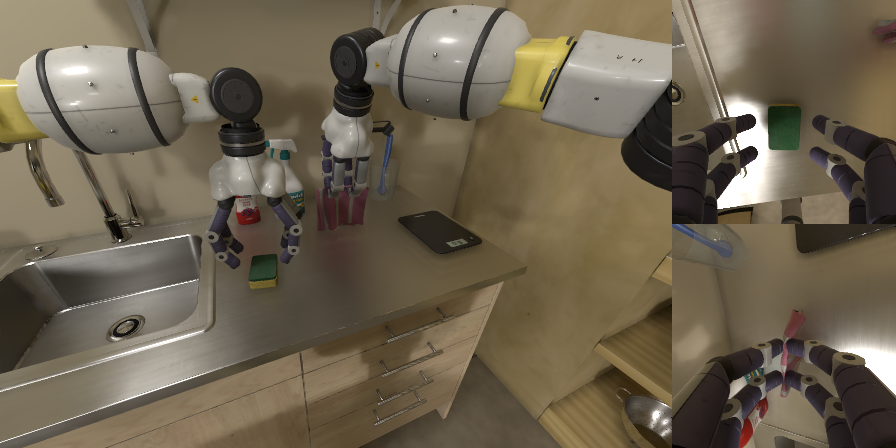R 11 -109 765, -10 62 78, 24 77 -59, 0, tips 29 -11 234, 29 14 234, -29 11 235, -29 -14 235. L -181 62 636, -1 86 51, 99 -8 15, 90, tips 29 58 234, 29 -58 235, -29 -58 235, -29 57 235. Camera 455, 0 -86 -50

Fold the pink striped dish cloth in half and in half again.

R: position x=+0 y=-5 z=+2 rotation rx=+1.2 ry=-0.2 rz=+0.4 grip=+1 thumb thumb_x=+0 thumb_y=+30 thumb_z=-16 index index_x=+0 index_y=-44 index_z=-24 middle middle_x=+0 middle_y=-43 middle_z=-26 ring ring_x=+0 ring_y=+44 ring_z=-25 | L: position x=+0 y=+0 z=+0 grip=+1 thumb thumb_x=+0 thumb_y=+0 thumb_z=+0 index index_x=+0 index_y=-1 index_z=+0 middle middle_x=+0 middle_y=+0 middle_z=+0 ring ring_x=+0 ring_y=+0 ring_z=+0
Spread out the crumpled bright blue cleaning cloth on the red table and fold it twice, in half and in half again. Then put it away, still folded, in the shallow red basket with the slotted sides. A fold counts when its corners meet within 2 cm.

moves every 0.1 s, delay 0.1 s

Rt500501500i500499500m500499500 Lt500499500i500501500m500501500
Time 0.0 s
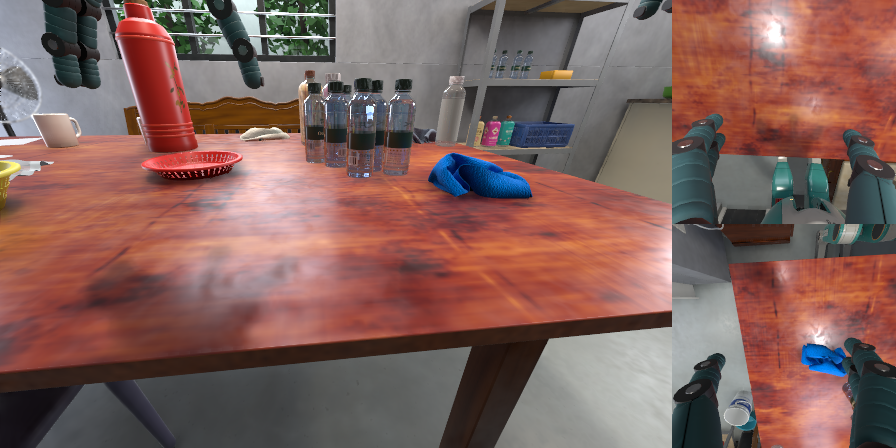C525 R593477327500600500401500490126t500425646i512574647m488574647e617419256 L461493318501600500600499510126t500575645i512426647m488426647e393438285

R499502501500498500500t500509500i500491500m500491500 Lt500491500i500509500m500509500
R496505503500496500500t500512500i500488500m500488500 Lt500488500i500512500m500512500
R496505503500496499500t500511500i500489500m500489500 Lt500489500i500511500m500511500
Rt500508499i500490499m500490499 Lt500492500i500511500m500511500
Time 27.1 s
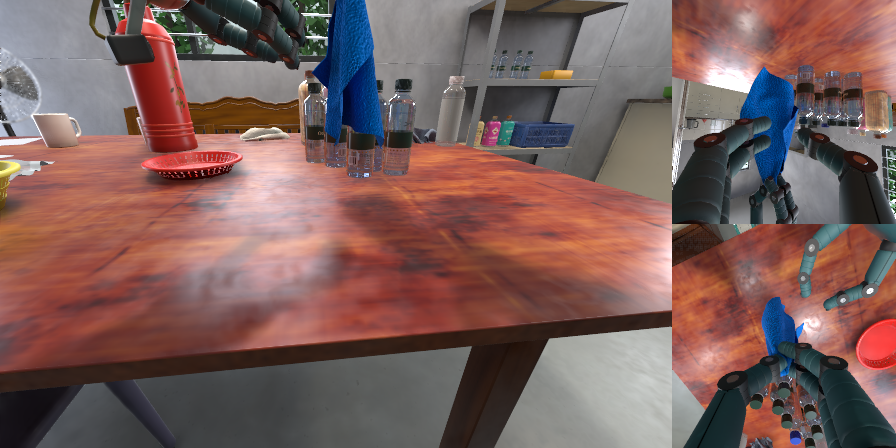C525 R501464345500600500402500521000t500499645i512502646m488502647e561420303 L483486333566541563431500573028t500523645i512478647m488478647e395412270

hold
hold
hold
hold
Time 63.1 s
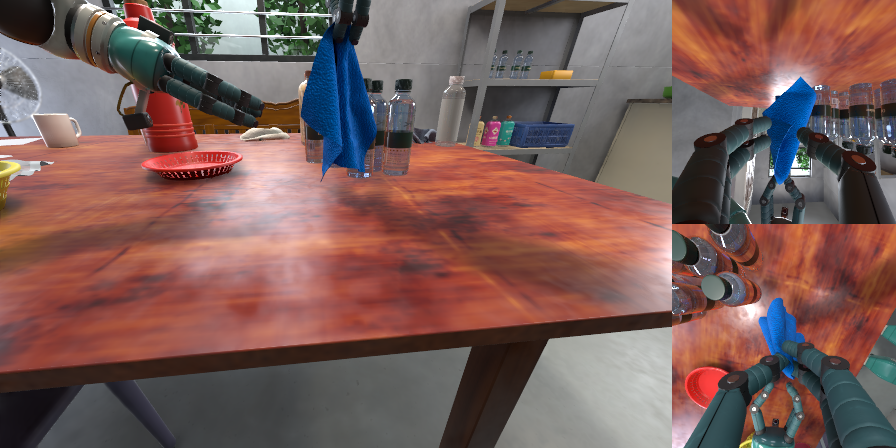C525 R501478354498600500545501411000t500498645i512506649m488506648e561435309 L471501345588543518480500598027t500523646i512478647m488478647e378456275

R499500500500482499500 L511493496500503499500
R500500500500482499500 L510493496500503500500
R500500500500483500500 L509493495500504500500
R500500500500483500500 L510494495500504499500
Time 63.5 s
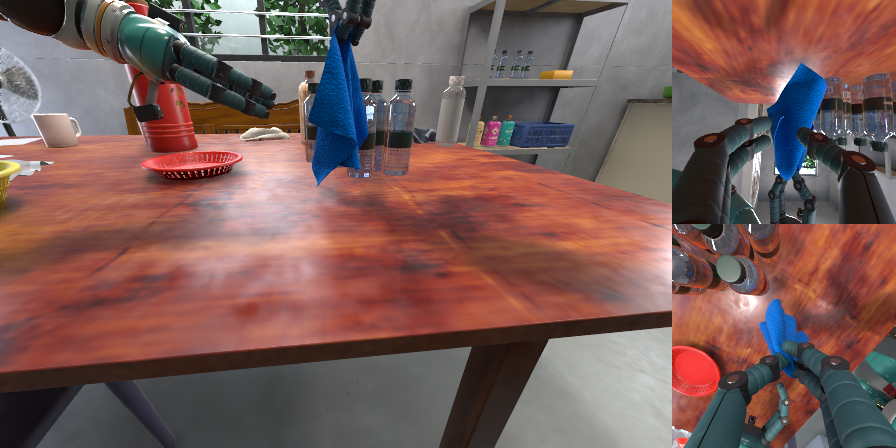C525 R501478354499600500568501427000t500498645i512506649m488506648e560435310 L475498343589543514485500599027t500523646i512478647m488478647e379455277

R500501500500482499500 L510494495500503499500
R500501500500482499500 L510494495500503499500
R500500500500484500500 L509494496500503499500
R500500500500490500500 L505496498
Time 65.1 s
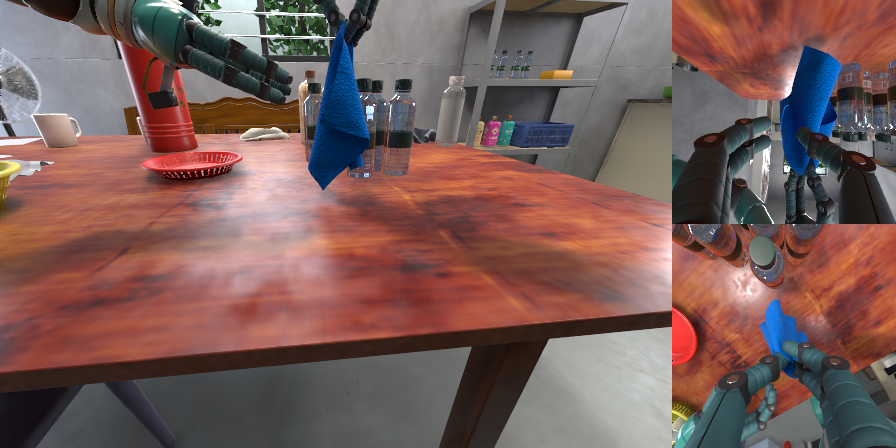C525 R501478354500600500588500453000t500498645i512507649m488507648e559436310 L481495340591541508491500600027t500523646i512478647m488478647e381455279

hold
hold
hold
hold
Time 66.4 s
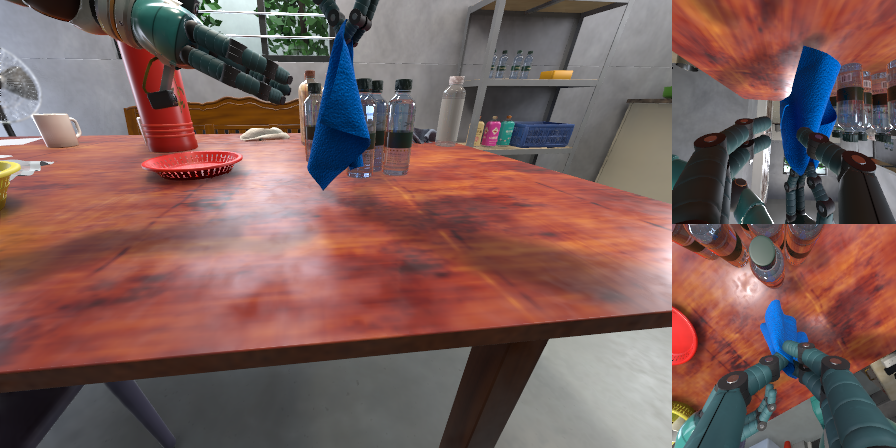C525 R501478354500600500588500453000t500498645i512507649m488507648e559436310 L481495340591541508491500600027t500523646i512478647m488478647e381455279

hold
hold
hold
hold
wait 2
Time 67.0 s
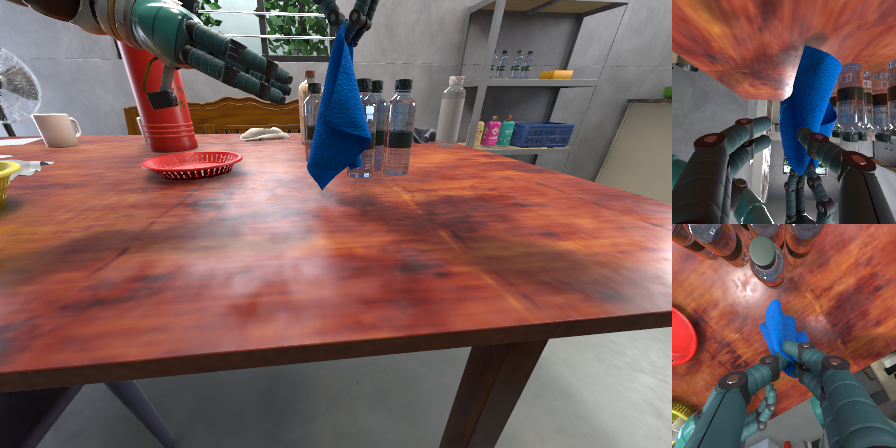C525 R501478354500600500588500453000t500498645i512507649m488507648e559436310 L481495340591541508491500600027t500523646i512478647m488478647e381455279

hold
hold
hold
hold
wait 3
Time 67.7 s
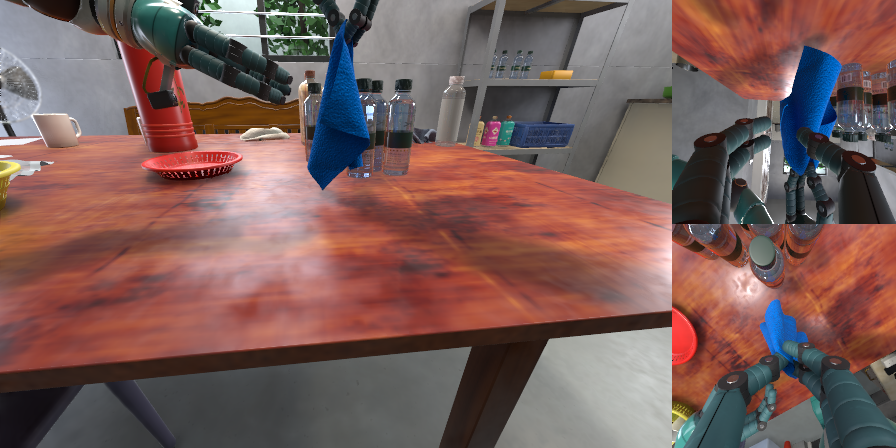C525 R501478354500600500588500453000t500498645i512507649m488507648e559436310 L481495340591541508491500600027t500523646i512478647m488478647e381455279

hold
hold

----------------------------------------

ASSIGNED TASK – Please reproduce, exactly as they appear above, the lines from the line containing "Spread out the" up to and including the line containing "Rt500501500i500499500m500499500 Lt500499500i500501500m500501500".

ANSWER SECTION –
Spread out the crumpled bright blue cleaning cloth on the red table and fold it twice, in half and in half again. Then put it away, still folded, in the shallow red basket with the slotted sides. A fold counts when its corners meet within 2 cm.

moves every 0.1 s, delay 0.1 s

Rt500501500i500499500m500499500 Lt500499500i500501500m500501500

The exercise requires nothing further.